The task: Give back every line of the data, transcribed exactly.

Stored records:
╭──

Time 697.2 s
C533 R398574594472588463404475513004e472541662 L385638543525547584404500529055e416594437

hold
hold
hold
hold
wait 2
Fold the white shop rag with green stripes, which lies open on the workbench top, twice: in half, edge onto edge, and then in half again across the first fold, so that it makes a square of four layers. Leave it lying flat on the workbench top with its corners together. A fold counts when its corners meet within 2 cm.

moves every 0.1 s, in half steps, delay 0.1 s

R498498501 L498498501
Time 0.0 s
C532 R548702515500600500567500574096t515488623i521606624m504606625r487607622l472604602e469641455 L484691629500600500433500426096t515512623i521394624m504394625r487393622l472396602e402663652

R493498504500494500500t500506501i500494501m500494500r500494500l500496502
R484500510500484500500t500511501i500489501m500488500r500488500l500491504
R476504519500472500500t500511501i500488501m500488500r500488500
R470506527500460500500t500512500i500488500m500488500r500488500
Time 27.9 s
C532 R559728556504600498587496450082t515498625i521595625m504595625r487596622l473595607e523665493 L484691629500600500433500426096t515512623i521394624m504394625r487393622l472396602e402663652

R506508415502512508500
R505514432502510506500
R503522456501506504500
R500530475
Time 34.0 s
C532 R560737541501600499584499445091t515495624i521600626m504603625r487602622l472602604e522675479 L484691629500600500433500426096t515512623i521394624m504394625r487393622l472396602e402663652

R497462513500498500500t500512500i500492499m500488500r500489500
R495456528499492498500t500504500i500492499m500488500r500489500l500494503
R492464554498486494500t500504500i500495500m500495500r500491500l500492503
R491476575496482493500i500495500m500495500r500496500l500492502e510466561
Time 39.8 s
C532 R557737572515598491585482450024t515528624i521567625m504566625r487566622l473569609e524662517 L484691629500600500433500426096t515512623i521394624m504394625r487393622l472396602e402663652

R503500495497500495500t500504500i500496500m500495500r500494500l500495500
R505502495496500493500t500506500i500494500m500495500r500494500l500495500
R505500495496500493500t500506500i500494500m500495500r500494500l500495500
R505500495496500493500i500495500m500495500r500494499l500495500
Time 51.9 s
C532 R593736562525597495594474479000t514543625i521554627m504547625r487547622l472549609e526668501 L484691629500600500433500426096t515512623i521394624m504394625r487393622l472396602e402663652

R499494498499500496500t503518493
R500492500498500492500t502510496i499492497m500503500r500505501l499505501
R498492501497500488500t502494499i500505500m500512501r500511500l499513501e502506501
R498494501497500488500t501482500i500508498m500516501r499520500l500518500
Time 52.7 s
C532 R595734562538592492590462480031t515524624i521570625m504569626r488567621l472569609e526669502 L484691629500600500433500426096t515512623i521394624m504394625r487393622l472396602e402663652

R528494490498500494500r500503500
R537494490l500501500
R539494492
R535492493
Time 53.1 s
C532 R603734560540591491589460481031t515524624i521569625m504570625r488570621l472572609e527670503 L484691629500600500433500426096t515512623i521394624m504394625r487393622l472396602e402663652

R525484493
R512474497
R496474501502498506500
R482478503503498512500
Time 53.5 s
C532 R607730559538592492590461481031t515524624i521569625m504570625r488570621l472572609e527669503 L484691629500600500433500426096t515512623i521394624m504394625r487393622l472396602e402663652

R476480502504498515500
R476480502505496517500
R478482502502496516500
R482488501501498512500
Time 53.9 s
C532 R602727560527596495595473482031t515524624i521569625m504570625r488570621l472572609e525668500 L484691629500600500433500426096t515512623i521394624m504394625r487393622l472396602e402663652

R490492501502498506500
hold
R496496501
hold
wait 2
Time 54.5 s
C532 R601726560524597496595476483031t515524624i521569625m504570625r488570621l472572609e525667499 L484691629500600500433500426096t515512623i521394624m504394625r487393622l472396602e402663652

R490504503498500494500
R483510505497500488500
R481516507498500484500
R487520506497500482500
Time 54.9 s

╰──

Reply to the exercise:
Time 697.2 s
C533 R398574594472588463404475513004e472541662 L385638543525547584404500529055e416594437

hold
hold
hold
hold
wait 2
Fold the white shop rag with green stripes, which lies open on the workbench top, twice: in half, edge onto edge, and then in half again across the first fold, so that it makes a square of four layers. Leave it lying flat on the workbench top with its corners together. A fold counts when its corners meet within 2 cm.

moves every 0.1 s, in half steps, delay 0.1 s

R498498501 L498498501
Time 0.0 s
C532 R548702515500600500567500574096t515488623i521606624m504606625r487607622l472604602e469641455 L484691629500600500433500426096t515512623i521394624m504394625r487393622l472396602e402663652

R493498504500494500500t500506501i500494501m500494500r500494500l500496502
R484500510500484500500t500511501i500489501m500488500r500488500l500491504
R476504519500472500500t500511501i500488501m500488500r500488500
R470506527500460500500t500512500i500488500m500488500r500488500
Time 27.9 s
C532 R559728556504600498587496450082t515498625i521595625m504595625r487596622l473595607e523665493 L484691629500600500433500426096t515512623i521394624m504394625r487393622l472396602e402663652

R506508415502512508500
R505514432502510506500
R503522456501506504500
R500530475
Time 34.0 s
C532 R560737541501600499584499445091t515495624i521600626m504603625r487602622l472602604e522675479 L484691629500600500433500426096t515512623i521394624m504394625r487393622l472396602e402663652

R497462513500498500500t500512500i500492499m500488500r500489500
R495456528499492498500t500504500i500492499m500488500r500489500l500494503
R492464554498486494500t500504500i500495500m500495500r500491500l500492503
R491476575496482493500i500495500m500495500r500496500l500492502e510466561
Time 39.8 s
C532 R557737572515598491585482450024t515528624i521567625m504566625r487566622l473569609e524662517 L484691629500600500433500426096t515512623i521394624m504394625r487393622l472396602e402663652

R503500495497500495500t500504500i500496500m500495500r500494500l500495500
R505502495496500493500t500506500i500494500m500495500r500494500l500495500
R505500495496500493500t500506500i500494500m500495500r500494500l500495500
R505500495496500493500i500495500m500495500r500494499l500495500
Time 51.9 s
C532 R593736562525597495594474479000t514543625i521554627m504547625r487547622l472549609e526668501 L484691629500600500433500426096t515512623i521394624m504394625r487393622l472396602e402663652

R499494498499500496500t503518493
R500492500498500492500t502510496i499492497m500503500r500505501l499505501
R498492501497500488500t502494499i500505500m500512501r500511500l499513501e502506501
R498494501497500488500t501482500i500508498m500516501r499520500l500518500
Time 52.7 s
C532 R595734562538592492590462480031t515524624i521570625m504569626r488567621l472569609e526669502 L484691629500600500433500426096t515512623i521394624m504394625r487393622l472396602e402663652

R528494490498500494500r500503500
R537494490l500501500
R539494492
R535492493
Time 53.1 s
C532 R603734560540591491589460481031t515524624i521569625m504570625r488570621l472572609e527670503 L484691629500600500433500426096t515512623i521394624m504394625r487393622l472396602e402663652

R525484493
R512474497
R496474501502498506500
R482478503503498512500
Time 53.5 s
C532 R607730559538592492590461481031t515524624i521569625m504570625r488570621l472572609e527669503 L484691629500600500433500426096t515512623i521394624m504394625r487393622l472396602e402663652

R476480502504498515500
R476480502505496517500
R478482502502496516500
R482488501501498512500
Time 53.9 s
C532 R602727560527596495595473482031t515524624i521569625m504570625r488570621l472572609e525668500 L484691629500600500433500426096t515512623i521394624m504394625r487393622l472396602e402663652

R490492501502498506500
hold
R496496501
hold
wait 2
Time 54.5 s
C532 R601726560524597496595476483031t515524624i521569625m504570625r488570621l472572609e525667499 L484691629500600500433500426096t515512623i521394624m504394625r487393622l472396602e402663652

R490504503498500494500
R483510505497500488500
R481516507498500484500
R487520506497500482500
Time 54.9 s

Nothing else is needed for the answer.